Customers don’t pump the gas. At some stations, the gas isn’t even pumped straight into the tank. It’s pumped into a teapot, then poured in. Use of cellphones and video cameras is banned at gas stations because they fear the electronics will ignite the gasoline. Like almost everything else in China, gas is relatively inexpensive, costing less than in the U.S. And there’s never a line at the pump because so few people drive in the remote and impoverished outskirts of Xinjiang province. The gas stations were mostly plentiful, enormous, empty and overstaffed with attendants in matching McDonald’s-like outfits.

MOTORCYCLES

The tour company arranges for the motorcycles, offers options for insurance and takes care of acquiring the Chinese driver’s license (but you must have an international license, available through the auto club). Most of the bikes are from an endless array of Chinese manufacturers, though there were also many Japanese models. All were small, usually about 125 cc.
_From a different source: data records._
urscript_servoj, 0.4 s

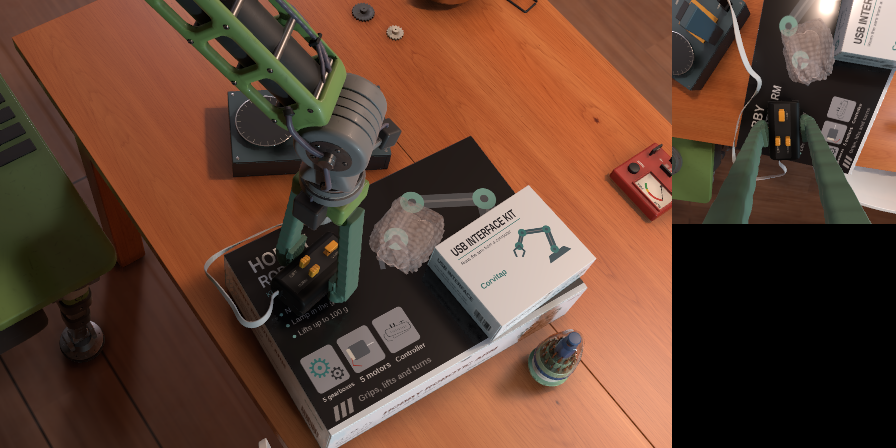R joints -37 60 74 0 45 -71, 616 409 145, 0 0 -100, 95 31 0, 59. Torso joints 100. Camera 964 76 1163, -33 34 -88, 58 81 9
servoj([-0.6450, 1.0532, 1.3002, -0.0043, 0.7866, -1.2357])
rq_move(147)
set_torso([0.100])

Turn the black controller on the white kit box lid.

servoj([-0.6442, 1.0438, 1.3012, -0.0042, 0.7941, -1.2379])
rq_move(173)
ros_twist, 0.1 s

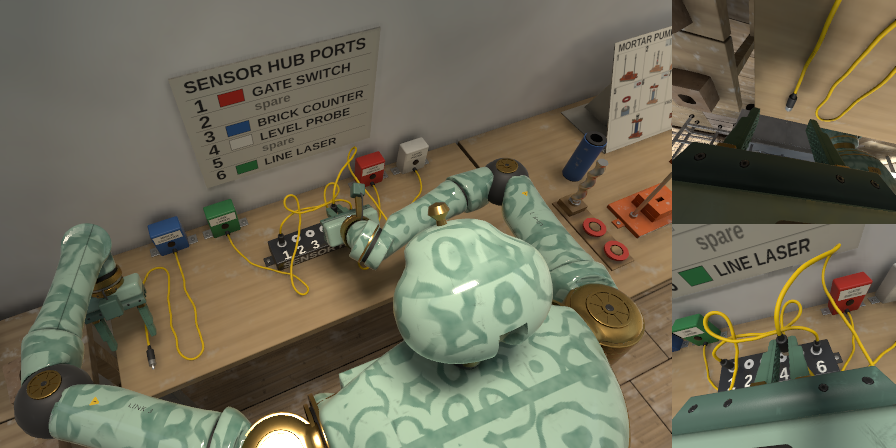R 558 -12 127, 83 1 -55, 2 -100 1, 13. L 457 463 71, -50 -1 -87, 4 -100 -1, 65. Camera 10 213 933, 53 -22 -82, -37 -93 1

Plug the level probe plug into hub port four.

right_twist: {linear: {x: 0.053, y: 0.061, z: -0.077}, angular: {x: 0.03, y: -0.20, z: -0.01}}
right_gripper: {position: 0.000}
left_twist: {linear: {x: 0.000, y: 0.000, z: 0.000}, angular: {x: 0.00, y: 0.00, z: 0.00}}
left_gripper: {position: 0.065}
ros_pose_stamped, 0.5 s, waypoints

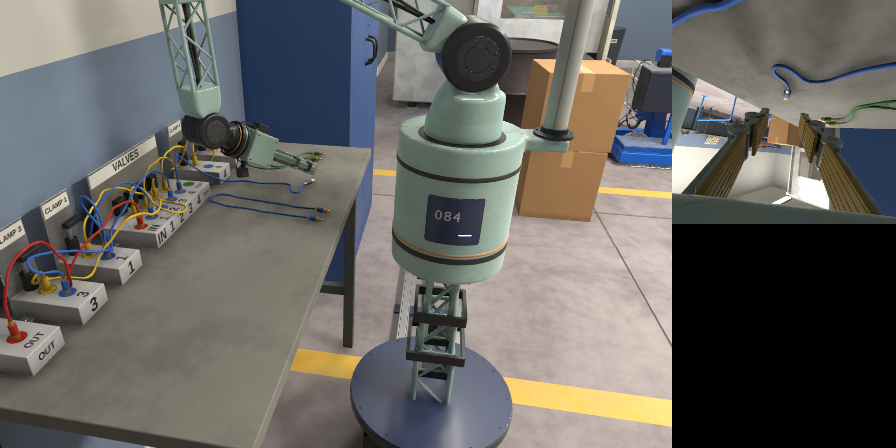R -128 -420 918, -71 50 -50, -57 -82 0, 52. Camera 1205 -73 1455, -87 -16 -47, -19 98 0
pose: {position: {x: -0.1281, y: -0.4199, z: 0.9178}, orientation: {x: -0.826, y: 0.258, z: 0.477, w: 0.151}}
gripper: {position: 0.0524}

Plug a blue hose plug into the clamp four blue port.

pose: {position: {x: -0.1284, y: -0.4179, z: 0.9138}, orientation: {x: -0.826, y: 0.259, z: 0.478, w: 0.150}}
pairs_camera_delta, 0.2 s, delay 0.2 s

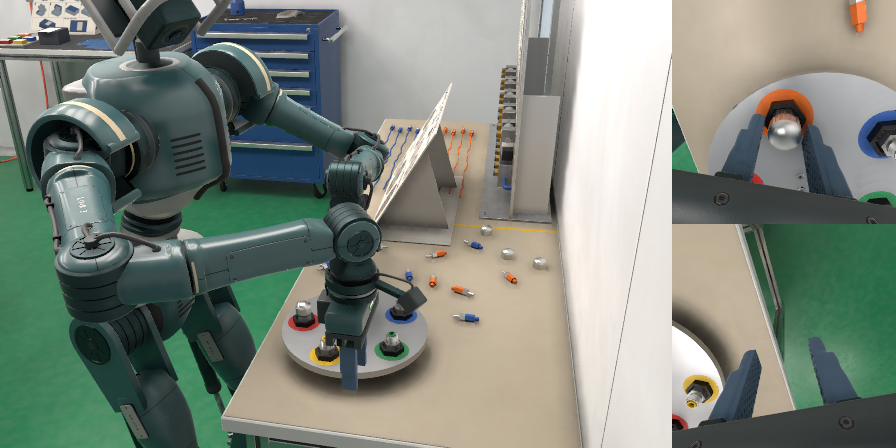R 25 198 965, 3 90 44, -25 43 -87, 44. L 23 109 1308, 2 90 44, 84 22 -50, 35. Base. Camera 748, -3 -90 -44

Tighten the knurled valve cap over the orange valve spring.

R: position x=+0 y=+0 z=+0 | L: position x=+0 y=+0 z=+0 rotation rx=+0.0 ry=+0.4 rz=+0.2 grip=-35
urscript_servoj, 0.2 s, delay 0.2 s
Many of the scooters were electric. Regardless of make or model, the saddles were tapestry -- woven kilims. Bikes tended to be ridden by at least two people and sometimes entire families.

PROTECTIVE GEAR

Most riders don’t wear protective gear. On the rare occasion a rider is wearing a helmet, it doesn’t have a strap, and it isn’t made for motorcycling. It’s more like a construction worker’s hard hat.